İşçi kendisi için kapitalistin harcadığı miktarı çıkardıktan sonra da çalışmayı sürdürür ve artı-değeri bu burada üretir.

Şimdi ürüne bu değeri robotlar katacaktır.

Robotlar da eskidiklerinde değiştirilecekler, tamir edilecekler; kısacası onlara da masraf yapılacaktır. Bunu işçiye yapılan masraf gibi düşünebilirsiniz.

Sonuçta ortaya çıkan ürünün fiyatı, bileşenlerinin fiyatlarının toplamından fazla olacaktır. Artı-değeri canlı emek değil robot üretmiştir.

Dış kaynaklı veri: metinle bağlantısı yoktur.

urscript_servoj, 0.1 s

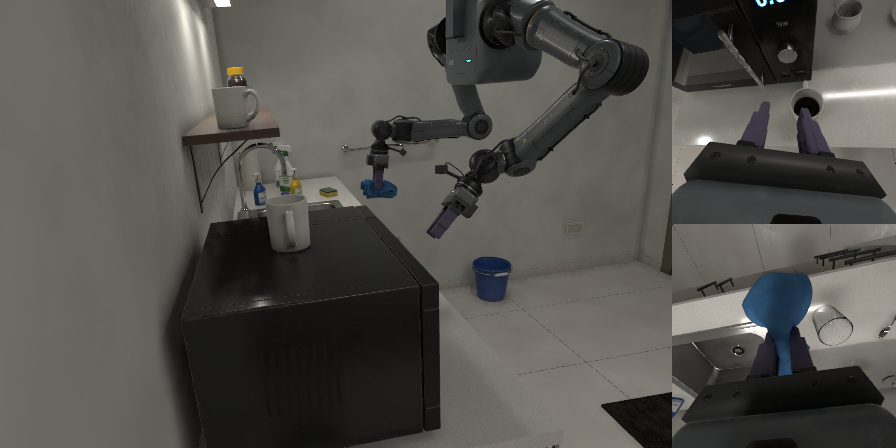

Robotların bakımı ve ayarıyla ilgilenen sayıları az olan teknisyenlerin masrafını da tabii üretim fiyatına eklemek gerekecektir.

Burada söz konusu olan farklı bir kapitalizmdir.

Otomobil örneğinden devam edersek, konu üretimle bitmiyor.

VW firması Doğu Almanya’da büyük üretim tesisleri kurdu. Bunun başta gelen nedeni Demokratik Almanya Cumhuriyeti’nde Trabi marka otomobil üretimi nedeniyle bu üretimde tecrübeli işçilerin bulunmasıydı.

Şimdi fabrikadaki her işçiye karşılık dışarıda otomobille ilgili iş yapan dört kişi bulunuyor.

Otomobil satışı (galeriler), otomobil tamiri, sigorta işleri, teknik muayene kurumları vd.

Fabrikada canlı emek tümüyle kalksa bile –henüz böyle bir durum söz konusu değil ama canlı emeğin payı azalıyor) dışarıda daha fazla canlı emek gerekiyor.

Kapitalizmi sürekli gelişen modern üretici güçler temelinde oluşan büyük eşitsizlik çerçevesinde görmek gerekir. Türkçede de yayınlanan Thomas Piketty’nin 21. Yüzyılda Kapital kitabında bu yönde bir yaklaşım bulunur. Kitapta büyük oranda gelişmiş kapitalist ülkeler incelemiştir ama oralarda bile durum böyledir.

Konu önemli ama üzerinde özel olarak çalışma fırsatım olmadı.